The Leonardo da Vinci Gymnasium was a state recognized private, coeducational, full-time day and boarding school for highly gifted students located in Neckargemünd (Baden-Württemberg) run by the SRH Group, a Non-Profit organisation in Healthcare and Education. The school was one of Germany’s first private schools for intellectually gifted children from 5th grade onward and it was the first and sole private school of this kind in the state of Baden-Württemberg. The school consisted of a secondary school and a high school, which correspond to the state equivalents. Its stated aim was the promotion of the intellectual and social development of its students. In November 2016, the school announced it would be closing down after the 2016/17 school year due to declining numbers of applicants.

== Conception ==

Leonardo da Vinci Gymnasium was accredited by the Ministry of Culture and Education of the State of Baden-Württemberg and therefore required to follow the state curriculum for public schools. The school offered the same type of diplomas that public institutions provide, most importantly Abitur. The final Abitur examinations in grade 12 were identical to that in public schools.

The stated objective of the school was to promote, encourage and foster the education of gifted children. To this end the school offered accelerated and compacted classes, a wide variety of extra-curricular enrichment courses throughout various academic fields (e.g. mathematics, science and technology, languages, literature, music, visual arts, and sports) as well as integrated pull-out activities. In an interdisciplinary project in 2012 two grade 8 classes wrote a novel that has subsequently been published as a book.

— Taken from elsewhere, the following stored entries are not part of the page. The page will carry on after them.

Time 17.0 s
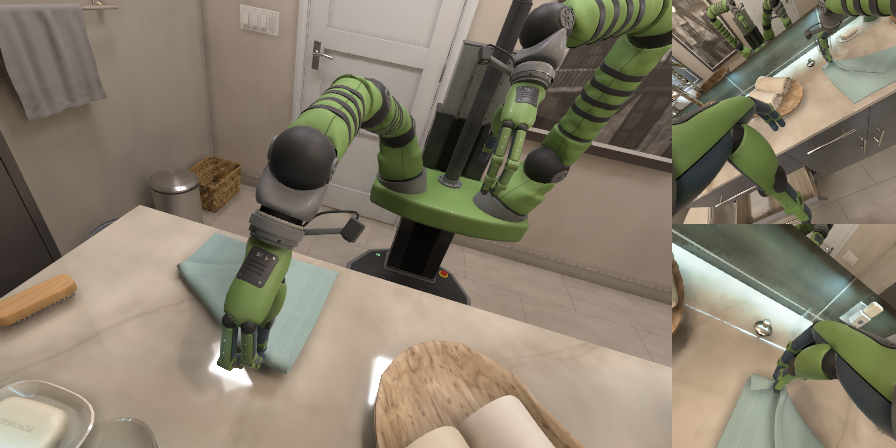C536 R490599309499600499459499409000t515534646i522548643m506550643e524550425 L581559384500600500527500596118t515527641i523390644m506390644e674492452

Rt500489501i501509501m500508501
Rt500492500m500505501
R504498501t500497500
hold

Also, there was an exchange program with schools in Mexico (Guadalajara) and China (Beijing).

== Location ==

The school was located on the campus of the SRH educational centre in Neckargemünd, a home for several academic institutions, within 10 km (7 miles) distance to the city of Heidelberg. The school benefitted from shared on-campus facilities, including a computer network, an on-campus library, fully equipped science and computer laboratories. In addition, the school had access to two gyms and its own athletic ground.